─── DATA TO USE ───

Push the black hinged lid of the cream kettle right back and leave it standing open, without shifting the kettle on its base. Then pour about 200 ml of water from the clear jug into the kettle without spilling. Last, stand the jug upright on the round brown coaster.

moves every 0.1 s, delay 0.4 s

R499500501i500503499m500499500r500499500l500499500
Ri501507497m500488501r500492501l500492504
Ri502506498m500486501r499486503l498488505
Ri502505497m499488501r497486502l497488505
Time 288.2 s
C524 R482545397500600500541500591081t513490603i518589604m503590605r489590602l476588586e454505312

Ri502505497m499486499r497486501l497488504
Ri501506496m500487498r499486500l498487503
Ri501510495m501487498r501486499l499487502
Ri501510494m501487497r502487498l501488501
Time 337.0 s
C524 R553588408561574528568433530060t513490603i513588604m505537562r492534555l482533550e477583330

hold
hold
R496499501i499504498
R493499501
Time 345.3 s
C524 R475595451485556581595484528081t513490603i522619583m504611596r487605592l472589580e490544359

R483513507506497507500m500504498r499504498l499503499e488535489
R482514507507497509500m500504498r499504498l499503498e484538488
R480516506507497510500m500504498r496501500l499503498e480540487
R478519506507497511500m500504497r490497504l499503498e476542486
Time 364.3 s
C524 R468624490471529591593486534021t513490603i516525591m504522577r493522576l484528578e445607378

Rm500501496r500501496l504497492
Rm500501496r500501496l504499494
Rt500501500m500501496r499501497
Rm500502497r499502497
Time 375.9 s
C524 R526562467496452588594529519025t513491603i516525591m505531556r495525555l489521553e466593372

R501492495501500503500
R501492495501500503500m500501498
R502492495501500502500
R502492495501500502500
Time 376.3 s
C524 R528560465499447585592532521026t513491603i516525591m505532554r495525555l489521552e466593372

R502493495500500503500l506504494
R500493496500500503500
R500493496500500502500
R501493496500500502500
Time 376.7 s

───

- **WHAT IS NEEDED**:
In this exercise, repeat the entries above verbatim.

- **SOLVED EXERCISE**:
Push the black hinged lid of the cream kettle right back and leave it standing open, without shifting the kettle on its base. Then pour about 200 ml of water from the clear jug into the kettle without spilling. Last, stand the jug upright on the round brown coaster.

moves every 0.1 s, delay 0.4 s

R499500501i500503499m500499500r500499500l500499500
Ri501507497m500488501r500492501l500492504
Ri502506498m500486501r499486503l498488505
Ri502505497m499488501r497486502l497488505
Time 288.2 s
C524 R482545397500600500541500591081t513490603i518589604m503590605r489590602l476588586e454505312

Ri502505497m499486499r497486501l497488504
Ri501506496m500487498r499486500l498487503
Ri501510495m501487498r501486499l499487502
Ri501510494m501487497r502487498l501488501
Time 337.0 s
C524 R553588408561574528568433530060t513490603i513588604m505537562r492534555l482533550e477583330

hold
hold
R496499501i499504498
R493499501
Time 345.3 s
C524 R475595451485556581595484528081t513490603i522619583m504611596r487605592l472589580e490544359

R483513507506497507500m500504498r499504498l499503499e488535489
R482514507507497509500m500504498r499504498l499503498e484538488
R480516506507497510500m500504498r496501500l499503498e480540487
R478519506507497511500m500504497r490497504l499503498e476542486
Time 364.3 s
C524 R468624490471529591593486534021t513490603i516525591m504522577r493522576l484528578e445607378

Rm500501496r500501496l504497492
Rm500501496r500501496l504499494
Rt500501500m500501496r499501497
Rm500502497r499502497
Time 375.9 s
C524 R526562467496452588594529519025t513491603i516525591m505531556r495525555l489521553e466593372

R501492495501500503500
R501492495501500503500m500501498
R502492495501500502500
R502492495501500502500
Time 376.3 s
C524 R528560465499447585592532521026t513491603i516525591m505532554r495525555l489521552e466593372

R502493495500500503500l506504494
R500493496500500503500
R500493496500500502500
R501493496500500502500
Time 376.7 s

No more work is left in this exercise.